Cette force est la force anti-dérive, appelée portance de la quille. La grandeur de cette portance est proportionnelle :

- A la surface de la quille.

- Au carré de la vitesse du bateau.

Elle est également fonction de l’angle de dérive : plus la dérive est grande, plus la portance aura de l’importance. C’est exactement le même principe que pour la portance des ailes d’un avion : moins l’avion ira vite, plus la portance sera sollicitée.
Tout comme pour les voiles, il y’a un angle de dérive critique ou se produira un décrochage : de gros tourbillons apparaissent aux environs du voisinage de la quille, l’écoulement ne sera plus laminaire, la portance décroît plus ou moins brusquement selon les bateaux.
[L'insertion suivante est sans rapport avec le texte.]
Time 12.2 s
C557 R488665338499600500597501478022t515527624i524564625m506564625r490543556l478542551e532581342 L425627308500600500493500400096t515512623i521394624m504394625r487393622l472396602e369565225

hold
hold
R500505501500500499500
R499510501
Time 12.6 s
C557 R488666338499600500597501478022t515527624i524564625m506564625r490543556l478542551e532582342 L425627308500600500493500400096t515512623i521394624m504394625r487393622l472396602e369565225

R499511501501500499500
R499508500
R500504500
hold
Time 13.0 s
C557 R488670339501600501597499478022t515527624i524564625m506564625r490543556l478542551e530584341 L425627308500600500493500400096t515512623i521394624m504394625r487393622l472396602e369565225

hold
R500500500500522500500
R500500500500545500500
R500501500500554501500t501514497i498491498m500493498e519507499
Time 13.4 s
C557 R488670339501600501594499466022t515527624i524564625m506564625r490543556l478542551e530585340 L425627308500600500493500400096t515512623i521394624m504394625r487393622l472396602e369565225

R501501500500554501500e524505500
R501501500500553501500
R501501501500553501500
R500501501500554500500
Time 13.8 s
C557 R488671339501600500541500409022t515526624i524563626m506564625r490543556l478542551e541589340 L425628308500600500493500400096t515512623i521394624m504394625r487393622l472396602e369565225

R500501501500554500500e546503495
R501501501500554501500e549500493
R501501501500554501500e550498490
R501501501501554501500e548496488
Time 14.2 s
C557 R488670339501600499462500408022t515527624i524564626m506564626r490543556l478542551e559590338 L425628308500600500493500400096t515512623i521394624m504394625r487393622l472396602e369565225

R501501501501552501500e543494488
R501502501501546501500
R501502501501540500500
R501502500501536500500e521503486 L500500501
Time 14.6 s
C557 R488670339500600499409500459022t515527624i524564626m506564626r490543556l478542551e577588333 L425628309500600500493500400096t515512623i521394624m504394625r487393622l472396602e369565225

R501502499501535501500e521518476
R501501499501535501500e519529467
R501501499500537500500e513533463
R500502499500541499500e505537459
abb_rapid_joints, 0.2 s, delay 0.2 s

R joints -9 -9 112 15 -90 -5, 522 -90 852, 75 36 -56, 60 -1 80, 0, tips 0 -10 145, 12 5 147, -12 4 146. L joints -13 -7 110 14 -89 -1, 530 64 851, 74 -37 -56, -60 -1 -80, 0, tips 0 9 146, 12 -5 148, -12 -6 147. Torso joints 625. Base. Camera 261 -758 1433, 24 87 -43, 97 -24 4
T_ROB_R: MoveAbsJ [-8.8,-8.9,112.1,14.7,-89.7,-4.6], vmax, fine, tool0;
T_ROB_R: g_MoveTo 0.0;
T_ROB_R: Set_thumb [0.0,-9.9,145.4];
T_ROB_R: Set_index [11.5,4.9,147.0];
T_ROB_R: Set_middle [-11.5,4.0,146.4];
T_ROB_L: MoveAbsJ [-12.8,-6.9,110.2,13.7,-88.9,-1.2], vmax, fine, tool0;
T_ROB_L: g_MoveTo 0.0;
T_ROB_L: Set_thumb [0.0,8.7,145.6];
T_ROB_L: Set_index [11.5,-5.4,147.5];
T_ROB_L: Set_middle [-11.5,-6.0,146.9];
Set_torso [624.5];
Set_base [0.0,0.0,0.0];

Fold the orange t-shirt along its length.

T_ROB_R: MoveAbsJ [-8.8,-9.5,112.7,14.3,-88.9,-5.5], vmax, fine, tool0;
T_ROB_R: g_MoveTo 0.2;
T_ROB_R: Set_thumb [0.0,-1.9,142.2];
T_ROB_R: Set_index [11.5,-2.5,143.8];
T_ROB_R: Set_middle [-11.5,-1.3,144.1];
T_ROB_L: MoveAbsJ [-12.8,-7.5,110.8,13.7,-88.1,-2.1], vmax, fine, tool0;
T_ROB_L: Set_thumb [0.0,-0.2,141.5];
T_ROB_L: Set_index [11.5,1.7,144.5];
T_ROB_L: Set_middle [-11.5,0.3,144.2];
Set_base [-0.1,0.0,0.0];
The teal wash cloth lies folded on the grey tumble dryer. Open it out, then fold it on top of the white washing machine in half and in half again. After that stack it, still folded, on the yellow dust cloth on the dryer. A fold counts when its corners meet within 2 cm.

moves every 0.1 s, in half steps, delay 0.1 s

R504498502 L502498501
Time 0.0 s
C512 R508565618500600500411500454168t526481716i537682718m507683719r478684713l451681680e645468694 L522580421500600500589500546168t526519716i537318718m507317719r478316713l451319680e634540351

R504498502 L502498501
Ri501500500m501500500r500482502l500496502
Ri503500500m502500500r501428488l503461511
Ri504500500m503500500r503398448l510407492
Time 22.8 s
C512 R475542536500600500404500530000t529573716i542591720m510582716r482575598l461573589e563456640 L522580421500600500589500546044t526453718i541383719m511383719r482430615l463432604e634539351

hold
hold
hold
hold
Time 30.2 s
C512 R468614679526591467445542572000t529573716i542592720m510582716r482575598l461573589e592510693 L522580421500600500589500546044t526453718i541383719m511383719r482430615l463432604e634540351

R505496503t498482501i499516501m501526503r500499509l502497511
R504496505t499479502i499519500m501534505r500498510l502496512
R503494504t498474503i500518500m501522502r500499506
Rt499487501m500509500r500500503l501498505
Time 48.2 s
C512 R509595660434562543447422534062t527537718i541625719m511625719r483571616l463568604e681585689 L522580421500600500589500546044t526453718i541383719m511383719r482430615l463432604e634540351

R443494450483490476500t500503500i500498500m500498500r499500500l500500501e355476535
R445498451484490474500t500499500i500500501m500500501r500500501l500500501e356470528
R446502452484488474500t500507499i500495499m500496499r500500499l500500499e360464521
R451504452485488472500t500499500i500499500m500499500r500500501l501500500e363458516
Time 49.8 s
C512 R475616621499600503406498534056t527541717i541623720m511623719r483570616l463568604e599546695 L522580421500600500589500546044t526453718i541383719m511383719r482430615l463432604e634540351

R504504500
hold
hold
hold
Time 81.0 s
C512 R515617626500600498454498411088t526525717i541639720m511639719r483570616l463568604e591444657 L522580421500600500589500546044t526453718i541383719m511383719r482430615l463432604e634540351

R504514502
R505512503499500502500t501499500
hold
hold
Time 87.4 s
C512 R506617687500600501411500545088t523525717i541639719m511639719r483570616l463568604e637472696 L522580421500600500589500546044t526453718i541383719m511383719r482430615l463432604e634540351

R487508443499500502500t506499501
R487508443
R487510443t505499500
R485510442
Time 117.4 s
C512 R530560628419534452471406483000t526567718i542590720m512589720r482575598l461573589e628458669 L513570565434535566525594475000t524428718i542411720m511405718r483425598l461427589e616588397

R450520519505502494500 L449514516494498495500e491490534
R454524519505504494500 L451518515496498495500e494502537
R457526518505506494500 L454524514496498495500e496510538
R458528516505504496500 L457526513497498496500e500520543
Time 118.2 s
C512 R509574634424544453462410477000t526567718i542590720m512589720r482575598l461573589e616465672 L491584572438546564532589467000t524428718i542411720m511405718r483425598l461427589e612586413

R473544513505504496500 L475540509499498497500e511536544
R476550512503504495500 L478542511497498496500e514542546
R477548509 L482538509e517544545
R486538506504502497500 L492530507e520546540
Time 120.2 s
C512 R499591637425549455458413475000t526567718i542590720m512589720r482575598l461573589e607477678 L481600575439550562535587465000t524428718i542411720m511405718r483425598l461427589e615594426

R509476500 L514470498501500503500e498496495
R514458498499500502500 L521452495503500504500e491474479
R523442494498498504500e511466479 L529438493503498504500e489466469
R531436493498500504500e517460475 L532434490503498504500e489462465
C’est la raison pour laquelle les polaires de vitesses chutent brusquement pour des angles très lofés, mais que le bateau avance tout de même. Ici aussi le phénomène est en quelque sorte irréversible, il faudra généreusement abattre pour que l’écoulement sur la quille soit laminaire et que le bateau raccroche.
La valeur de l’angle critique dépendra de la longueur de la quille ainsi que de son épaisseur : plus la quille sera longue et fine, plus l’angle critique sera faible.
Enfin, notons que la coque participe également à la portance.





La traînée

Une autre force est en présence pour l’action de la quille sur l’eau, il s’agit de la traînée, qui est opposée au déplacement et qui est sur le même axe que la quille. L’addition de la portance et de la traînée forme la force hydrodynamique.
Ce qui nous permet désormais d’expliquer comment notre bateau avance, sans dériver comme une savonnette : l’addition des composantes propulsive, composantes dérivantes, portance et traînée, nous donnera une résultante des forces qui sera dans le même sens et la même direction que la trajectoire de notre bateau (dans le cas étudié, cette résultante sera de à peu près 2 degrés par rapport à l’axe du bateau).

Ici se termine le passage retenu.